“……西瓜。”她重复了一下她妈刚才说的话,然后背着书包走进了自己房间,没有吃西瓜。
关门的时候她透过门缝又看了一眼卫生间紧闭的门。
那一整夜,陈雪儿躺在床上,盯着天花板上贴着的荧光星星贴纸。
那些星星是小时候她哥帮她贴的,白天吸光,晚上发亮,十六岁了还在她天花板上发光。
她听着隔壁房间里的动静——她妈的房间。
先是长时间的安静,然后是翻身的窸窣声,然后是手机屏幕亮起又熄灭的微光透过门缝,一次,两次,三次。
她妈半夜起来上了两次厕所,每次都伴随着水龙
长久的流水声。
陈雪儿睁着眼睛数天花板上的荧光星星,数了三遍,每遍都是十七颗。
她忽然想起刚才在客厅里看到的她哥的表
——不是儿子看母亲的表
。
那种表
她在学校里见过无数次,男生看她的时候就是那种眼神,带着审视,带着耐心,带着某种隐秘的掌控感。
她在床上翻了个身。
她哥看她的眼神从来不是那样的。
她哥看她就是哥哥看妹妹。
但她哥看妈妈……她闭上眼睛把脸埋进枕
里,手里攥着脱下来的白丝袜揉成一团扔到床尾。
她不知道自己在嫉妒谁。
## 二
隔壁的房间里,沈韵也没睡着。
她躺在床上,凉席被体温焐热了又凉,凉了又焐热。
腿上已经没有丝袜了,那团沾着不该存在的湿痕的黑丝被她塞进了洗手台下面的柜子最
处,用卫生纸裹了好几层藏起来。
但她的腿还是有感觉。
不是真的还有一只手的温度留在上面,是她的大脑还在重放那种触感。
他的手指在她大腿内侧停住的那几秒钟,拇指按在她丝袜上的那个位置,她闭上眼睛就能感受到。
不是记忆,是幻觉——身体分不清记忆和现实,她的皮肤以为那只手还在她腿上。
这种感觉让她心里产生了一种她从未体验过的割裂感:她的大脑知道那是儿子,但她的身体不知道。

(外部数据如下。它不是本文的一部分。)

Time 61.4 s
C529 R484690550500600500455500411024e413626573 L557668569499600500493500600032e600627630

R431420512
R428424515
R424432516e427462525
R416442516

她的身体在被触碰的时候释放了所有该释放的信号,湿润、升温、充血、颤抖。
身体不会认
,身体只认触感。
而那个触感太陌生了,陌生到她的身体以为是一个新的男
——不是丈夫,不是她唯一有过的那个男
,是一个陌生的年轻男
,手掌很热,力道很稳,手指知道该往哪里按。
她翻了个身,把脸埋在枕
里。
她现在才敢回想起那一刻——在他手指顿住在她大腿内侧的几秒钟里,她需要压制住的是两种声音。更多
彩
一种是从喉咙里涌上来的呻吟,另一种是从心底涌上来的请求。
请求他继续。
请求他往上。
请求他不要停下来。
她没有发出那些声音,但它们确实在她体内回响过,在她的胸腔里,在她的嗓子眼里,在她的舌尖上打转然后被她硬吞回去。地址发、布邮箱 Līx_SBǎ@GMAIL.cOM
这才是她真正恐惧的东西——不是他的手指,是她自己的声音。
她差点发出的那些声音。
她差点说出
的那些话。
她的手机屏幕又亮了一下。
系统通知。
她拿起手机,看到了一条未读消息。
点开之后是任务完成确认和奖励发放——现金到账提醒,以及消除疲劳的即时效果。
但她没有看这些。
她的目光落在那条通知下方的几行字。
“任务时长记录:14分38秒。发布\页地址)wwW.4v4v4v.us^”
“目标兴奋度峰值:87%(距非自慰
高
阈值仅差3个百分点)。”
“系统备注:该反应等级在堕落基础值为18的目标中属于异常提前。通常该兴奋度出现在第7-9次任务后。目标当前已完成任务数:3次。”
她盯着那个“87%”的数字看了很久。
数字后面紧跟着一个括号,括号里的内容让她脸颊发烫——“距非自慰
高
阈值仅差3个百分点”。
非自慰
。
也就是说,不是她自己用手,而是他的手指——只是摸腿,只摸到膝盖上方一寸半的地方——就能让她几乎达到高
。
这个事实比任何道德说教都更有力地提醒她:她的身体不是她以为的那个样子。
她以为她
涸了、枯萎了、对
没有需求了。
但实际上她的身体只是冬眠了而已,现在被他的手唤醒过来了,以一种让她招架不住的猛烈姿态。
她把手机屏幕扣在床上,闭上眼睛。